Luca (Stefano Accorsi) è un medico volontario in una missione in Kenya, vive in un piccolo villaggio, insieme a due cooperanti italiani e qualche infermiere locale, all'interno del quale hanno organizzato un piccolo presidio medico, dove, superando ogni tipo di problematica, cercano di alleviare l'emergenza sanitaria in cui versa la popolazione indigena.

Mario (Francesco Favino) invece è un medico affermato di una clinica privata romana, gestita dal padre di Luca, e sposato con la bella Ginevra (Vittoria Puccini) con la quale vive in un lussuosissimo appartamento nel centro di Roma.

Un giorno Mario decide di andare a trascorrere un po' di tempo da Luca, sia per rinsaldare l'amicizia che lo lega al suo vecchio compagno di studi, sia per dare una mano alla missione ma anche per riflettere e riappropriarsi di quel senso della vita messo da parte nella routine quotidiana. L'approccio per Mario non è semplice, la realtà africana mette a dura prova la resistenza del "romanetto" un po' sbruffone abituato a tutti i tipi di comfort, inoltre, il rigore e il senso del dovere di Luca, spesso contrastano con l'animo più casereccio e compagnone di colui che è abituato alla scorciatoia e alla parola più che al lavoro duro.

Pochi giorni dopo a raggiungerli è Ginevra, ma una volta ricomposto il trio di una volta, dei tempi dell'università, le verità nascoste inizieranno a venire fuori, e un turbine di tradimenti di ogni genere decreterà la fine dei rapporti tra i tre protagonisti.

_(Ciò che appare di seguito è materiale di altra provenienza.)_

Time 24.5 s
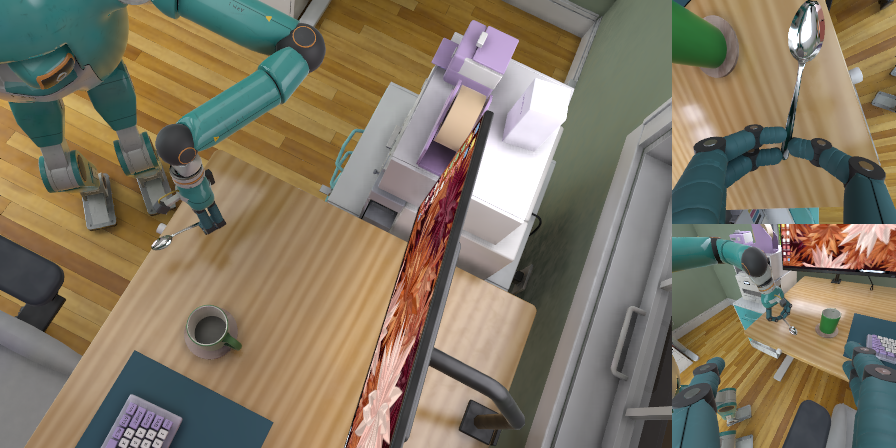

Inizia quindi una resa dei conti all'ultimo colpo tra i tre, ma non è uno scontro tra differenti visioni del mondo, tra differenti coscienze civili e sensibilità, è un più un teatro di personalità fragili, di uomini che hanno ricevuto tutto dalla generazione precedente, "la vita facile", ma che in realtà sono stati privati della responsabilità delle proprie azioni, succubi e controllati da quegli stessi padri che gli hanno spianato la strada, che non gli hanno fatto mancare niente, ma da cui è necessario fuggire per poter uscire dalla loro sfera d'influenza.

Ed in questa miseria d'animo, questi eterni giovani sono talmente presi nei loro personalismi da non avere spazio per la vita esterna; la pellicola è ambienta in una missione umanitaria e forse non è un caso che, come i protagonisti, il regista stesso, non si occupi delle problematiche proprie, delle contraddizioni, e dell'importanza della cooperazione internazionale.

E per molti queste assenze si faranno sentire, perché sì il film scorre fluido, le caratterizzazioni dei personaggi sono ben dipinte, e gli attori, in un trio ormai collaudato, giocano con successo tra di loro: ma l'Africa non è solo una splendida fotografia (e quella del film è "ovviamente" bellissima), la cooperazione non è solo una brava ragazza che vuole aiutare o un figlio di papà che vuole fuggire, e probabilmente molti quarantenni hanno smesso di guardarsi ancora allo specchio e di leccarsi le proprie ferite.